La Mazda 121L est l'héritière d'une lignée nommé Cosmo au Japon. La première série nommée "110" à l'export, est un petit coupé léger aux allures sportives mû par une petit moteur birotor d'un litre et qui lui procure 110 ch à sa sortie en mai 1967. L'année suivante, en juillet, le moteur est porté à 130 ch ! Ce modèle est souvent considéré comme l'ancêtre de la RX-7 SA. Elle est produite jusqu'en septembre 1972.

La Cosmo de deuxième génération n'arrive qu'en 1975. Appelée RX-5 sur certains marchés, elle est désignée sous le label 121L en Europe. Tout du moins pour sa version landau, car il existe une version fastback avec hayon qui est nommée 121 tout court. C'est d'ailleurs cette version seulement qui est disponible en Allemagne.

La 121L est située dans le milieu de gamme, mais plutôt vers le haut.
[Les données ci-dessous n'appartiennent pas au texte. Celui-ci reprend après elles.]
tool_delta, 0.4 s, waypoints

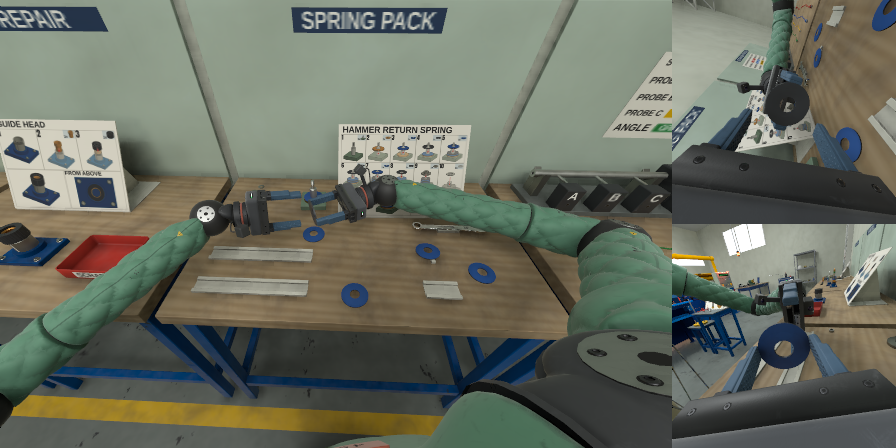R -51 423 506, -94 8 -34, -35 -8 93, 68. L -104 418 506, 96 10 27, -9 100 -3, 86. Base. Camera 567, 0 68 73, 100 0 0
Si au Japon la version à moteur rotatif est disponible (elle permet de faire des économies en termes de fiscalité grâce à la faible cylindrée des moteurs rotatifs), ce moteur trop gourmand n'est pas proposé en Europe. Les expériences de la NSU Ro80 et de la GS Birotor ont démontré le bien fondé de la décision de Mazda. C'est donc un 4-cylindres en ligne de 1.8 litres de 100 ch qui officie sous le capot, ou un 2 litres de 110 ch.

Ce coupé cossu aux allures américaines, conçu pour être dans la course avec les meilleures voitures américaines, ne manque pas de charme. Le toit en vinyle, la petite fenêtre latérale dite "opéra window" comme sur la Lincoln Continental Mark V, laissent penser que la voiture tente de jouer avec les grandes. L'intérieur est très soigné et le tableau de bord très complet. Les cadrans sont alignés dans une façade en faux bois, le levier de vitesse tombe sous la main.

Si la vitesse maximale n'est que de 170 km/h, les accélérations ne sont pas foudroyantes. Elle n'est pas à proprement parler sportive et se révèle plus adaptée aux marchés américain et nippon. En Europe les ventes sont mitigées, contingentées. Finalement, alors qu'un premier lifting intervient en 1979, la voiture n'est plus exportée. Elle reste en production jusqu'en 1981 au Japon.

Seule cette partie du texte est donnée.